Na prática, a medida amplia a margem para que governos estaduais e municipais tomem empréstimos destinados a financiar projetos e investimentos, dentro das regras fiscais definidas para 2026. As operações podem ter ou não garantia da União. O aumento não representa nova despesa federal.
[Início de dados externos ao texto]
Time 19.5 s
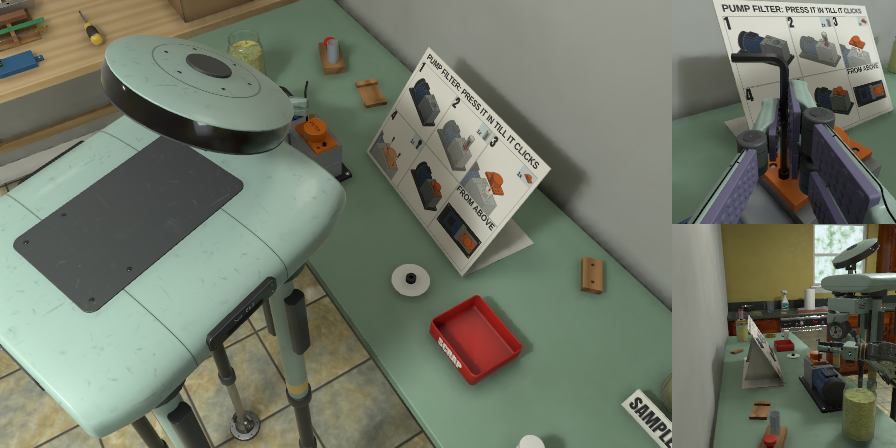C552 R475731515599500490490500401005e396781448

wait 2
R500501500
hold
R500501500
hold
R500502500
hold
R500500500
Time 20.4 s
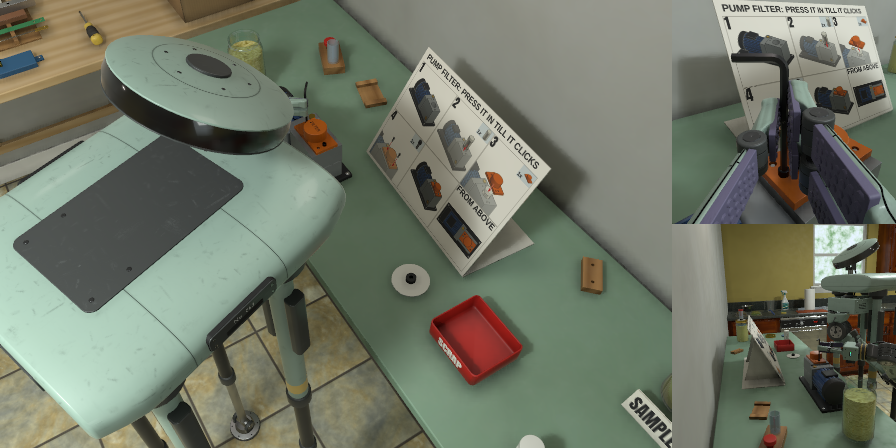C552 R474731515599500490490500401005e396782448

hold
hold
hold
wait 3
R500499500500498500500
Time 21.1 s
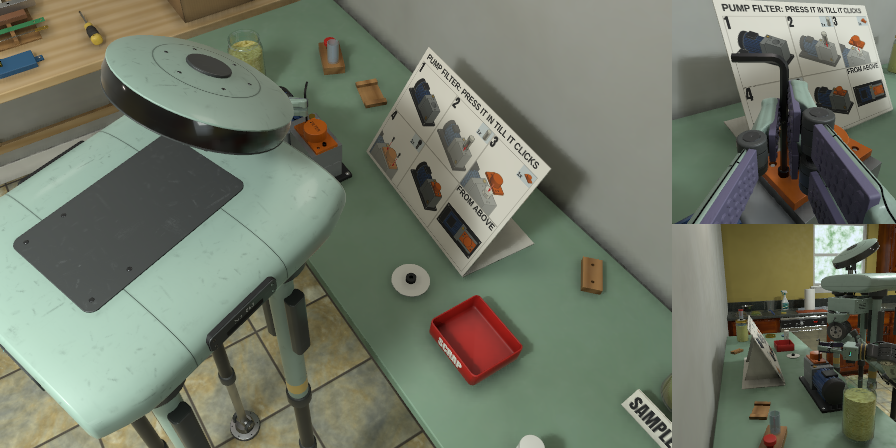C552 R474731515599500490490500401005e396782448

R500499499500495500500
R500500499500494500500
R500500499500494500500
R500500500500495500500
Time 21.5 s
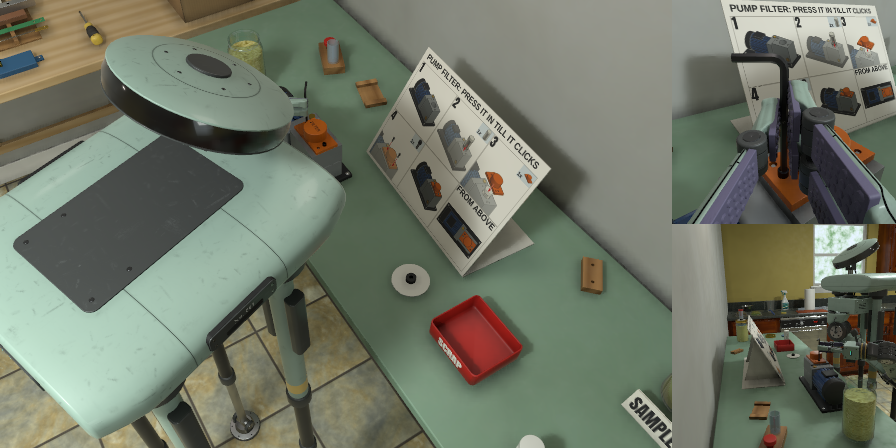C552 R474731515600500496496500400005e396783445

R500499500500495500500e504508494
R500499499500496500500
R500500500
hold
O espaço adicional foi obtido a partir de levantamento da Secretaria do Tesouro Nacional com entes que participam de programas de ajuste fiscal. O estudo identificou cerca de R$ 7,87 bilhões em espaço fiscal sem previsão de utilização até o fim de 2026. Desse total, R$ 3 bilhões haviam sido remanejados anteriormente e R$ 4,87 bilhões permaneciam disponíveis. Agora, R$ 2 bilhões desse saldo foram destinados aos novos limites de crédito. Segundo o CMN, o remanejamento ocorreu porque os limites para crédito dos governos subnacionais estavam próximos do esgotamento.

A resolução aumenta dois sublimites específicos — parcelas do limite total reservadas a determinado tipo de operação. As operações com garantia da União passam de R$ 7 bilhões para R$ 8,5 bilhões. As sem garantia da União sobem de R$ 6 bilhões para R$ 6,5 bilhões. Somados, os dois grupos chegam a R$ 15 bilhões em limites para estados, Distrito Federal e municípios. A garantia da União significa que o governo federal assume determinadas obrigações caso o ente público não honre a dívida, o que pode reduzir o risco da operação e facilitar a obtenção do crédito.
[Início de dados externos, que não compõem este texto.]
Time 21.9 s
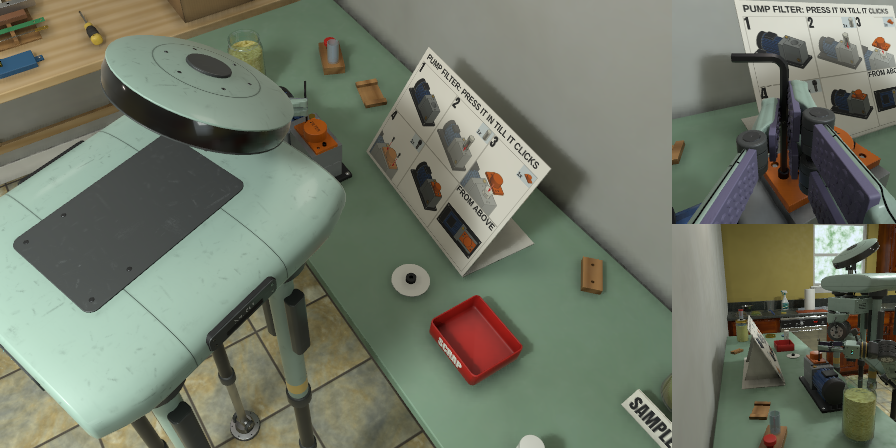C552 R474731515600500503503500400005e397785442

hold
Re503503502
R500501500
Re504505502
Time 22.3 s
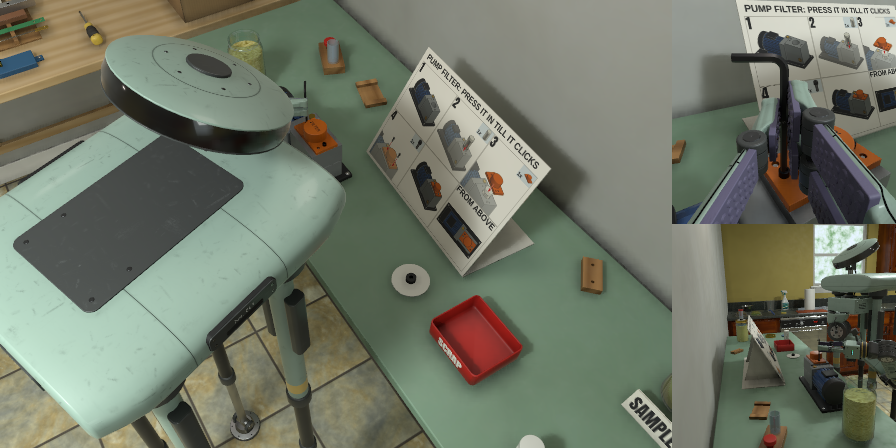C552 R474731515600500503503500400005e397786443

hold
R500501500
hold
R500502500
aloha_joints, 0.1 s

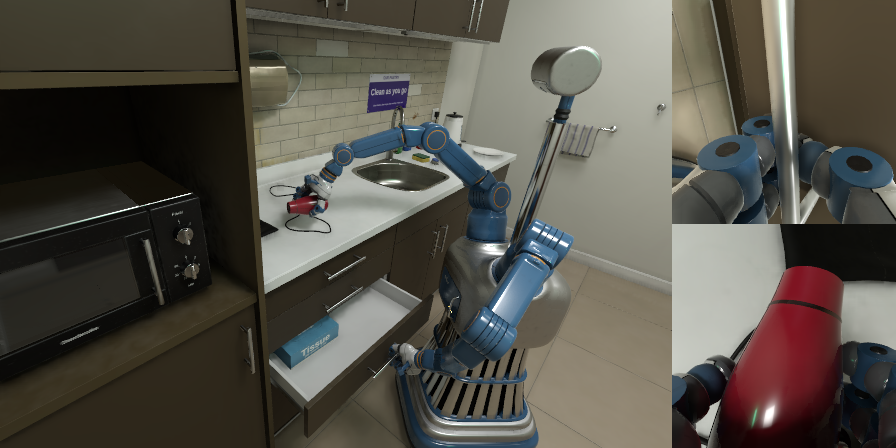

Os demais sublimites previstos pelo CMN não foram alterados. Permanecem os valores de R$ 2,8 bilhões com garantia da União e R$ 2,2 bilhões sem garantia para o Novo Programa de Aceleração do Crescimento (PAC); R$ 8 bilhões para os Correios; e R$ 625 milhões para órgãos e entidades da União. A resolução entra em vigor na data de sua publicação.

O Conselho Monetário Nacional é o órgão responsável por formular as diretrizes gerais das políticas monetária, creditícia e cambial do país. O colegiado é presidido pelo ministro da Fazenda, Dario Durigan, e composto também pelo presidente do Banco Central, Gabriel Galípolo, e pelo ministro do Planejamento e Orçamento, Bruno Moretti.

Esta matéria foi publicada primeiro em Economia · Agência Brasil e republicada aqui com tratamento editorial (síntese dos pontos mais relevantes), a partir de feed RSS. Ver publicação original.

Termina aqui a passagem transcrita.